Large language models (LLMs) have demonstrated impressive reasoning capabilities when provided with chain-of-thought exemplars, but curating large reasoning datasets remains laborious and resource-intensive. In this work, we introduce Prompting Test-Time Scaling (P-TTS), a simple yet effective inference-time data augmentation strategy for enhancing LLM reasoning through finetuning. Rather than collecting thousands or even millions of examples, P-TTS leverages a small pool of only 90 manually selected reasoning instances and systematically varies exemplar augmentation through principled instruction prompting intensities at test time to synthesize diverse reasoning trajectory contexts. Then we finetune the various sizes of Qwen-2.5 models on P-TTS data. Across a suite of mathematical reasoning AIME2024 & 25, MATH500, and GPQA-Diamond, our P-TTS-7B and 32B models outperform the prior competitive baselines like S1 and S1.1 (1K-shot), achieving absolute accuracy gains of +26.66% and +30.00% on AIME'24 (7B), and +13.34% and +6.67% on AIME'25 (7B); P-TTS-32B yields gains of +23.33% and +16.63% on AIME'24, and +26.63% and +3.33% on AIME'25 (vs. S1 and S1.1, respectively), with comparable or better performance on MATH500 and GPQA-Diamond. We further show that P-TTS enhances zero-shot generalization accuracy on out-of-domain reasoning benchmarks of Gaokao, Kaoyan, OlympiadBench, AMC23, GradeSchoolMath, and Minerva. Our analysis suggests that test-time scaling effectively explores the latent space of reasoning patterns, amplifying LLM problem-solving with minimal annotation overhead, and further unlocking the reasoning potential and capabilities of LLMs. Prompting Test-Time Scaling offers a practical, low-cost way to elicit LLM reasoning in resource-constrained or rapidly evolving domains.

Paper Structure

This paper contains 42 sections, 26 equations, 9 figures, 13 tables, 1 algorithm.

Figures (9)

  • Figure 1: Comparison of 32B-scale models on AIME 2024 (left), MATH500 (middle), and GPQA Diamond (right). Model performance on AIME 2024, MATH500, and GPQA-Diamond benchmarks as a function of dataset size.

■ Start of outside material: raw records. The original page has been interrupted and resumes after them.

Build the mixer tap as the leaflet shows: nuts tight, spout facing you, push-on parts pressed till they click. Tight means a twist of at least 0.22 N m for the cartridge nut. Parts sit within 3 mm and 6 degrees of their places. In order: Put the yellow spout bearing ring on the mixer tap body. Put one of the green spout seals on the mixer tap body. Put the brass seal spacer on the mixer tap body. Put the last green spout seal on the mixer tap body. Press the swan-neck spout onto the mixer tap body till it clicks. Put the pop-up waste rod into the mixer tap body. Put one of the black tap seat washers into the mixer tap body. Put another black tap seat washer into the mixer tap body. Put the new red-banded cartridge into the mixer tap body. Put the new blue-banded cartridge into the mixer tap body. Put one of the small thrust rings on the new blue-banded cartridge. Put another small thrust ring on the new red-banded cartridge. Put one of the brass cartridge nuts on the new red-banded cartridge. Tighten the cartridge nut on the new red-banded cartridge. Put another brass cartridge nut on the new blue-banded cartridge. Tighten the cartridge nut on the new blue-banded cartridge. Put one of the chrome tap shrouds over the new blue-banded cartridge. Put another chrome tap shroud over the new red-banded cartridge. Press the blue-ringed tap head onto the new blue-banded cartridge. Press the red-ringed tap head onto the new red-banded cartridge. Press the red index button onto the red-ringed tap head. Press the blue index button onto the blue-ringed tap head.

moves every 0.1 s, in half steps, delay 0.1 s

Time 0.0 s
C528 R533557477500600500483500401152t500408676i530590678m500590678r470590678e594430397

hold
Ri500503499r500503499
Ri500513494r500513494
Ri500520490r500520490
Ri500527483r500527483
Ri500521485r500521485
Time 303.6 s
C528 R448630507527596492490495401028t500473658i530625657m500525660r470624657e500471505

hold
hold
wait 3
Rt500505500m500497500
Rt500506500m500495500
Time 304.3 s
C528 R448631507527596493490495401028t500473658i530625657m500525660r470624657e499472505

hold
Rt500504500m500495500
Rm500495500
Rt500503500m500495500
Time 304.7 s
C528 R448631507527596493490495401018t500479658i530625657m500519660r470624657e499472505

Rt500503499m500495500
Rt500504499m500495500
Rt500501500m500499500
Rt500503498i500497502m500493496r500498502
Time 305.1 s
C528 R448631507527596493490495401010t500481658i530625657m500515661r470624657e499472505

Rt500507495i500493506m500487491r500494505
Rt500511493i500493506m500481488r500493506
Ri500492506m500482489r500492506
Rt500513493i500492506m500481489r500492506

Each point represents a different model, with our P-TTS-32B (red star) showing competitive performance from a significantly smaller dataset. The x-axis scale highlights the differences in training data sizes across models.
  • Figure 2: Overview of the P-TTS data augmentation process. Starting from a small set of high-quality math problems (AIME-style), we generate diverse prompt variants through instruction reframing, such as reward-based encouragement, penalty warnings, and step-by-step guidance. These augmented prompts are used to elicit high-quality LLM completions, which are then collected as synthetic reasoning data to fine-tune.
  • Figure 3: Accuracy improvement with increased principled augmentation on 7B model. We evaluate how model accuracy scales with the number of augmented training examples. Here, $\times$1 refers to P-TTSReward (90 examples), $\times$4 to P-TTSCore (360 examples), $\times$5 to P-TTSCore+Orig (450 examples), and $\times$10 to P-TTSFull (900 examples). Accuracy improves consistently across all evaluation sets with larger, principle-guided augmentations.
  • Figure 4: Knowledge Diversity Gain vs. Accuracy for different P-TTS variants across four benchmarks. We compare the trade-off between Accuracy (blue solid line, left y-axis) and Knowledge Diversity Gain (gray dashed line, right y-axis) on 7B model for four principled prompting strategies: Reward, Correctness, Penalty, and Think. Diversity Gain is computed relative to the original P-TTS baseline.
  • Figure 5: Impact of incremental principle addition on average accuracy. As additional prompting principles are cumulatively incorporated into training (P6 → +P10 → +P12 → +P9), both the number of training examples and model accuracy increase. Bars (right axis) denote the total number of examples after each addition; the green line (left axis) shows the resulting average accuracy across evaluation benchmarks. This highlights the compounding benefit of principled augmentation.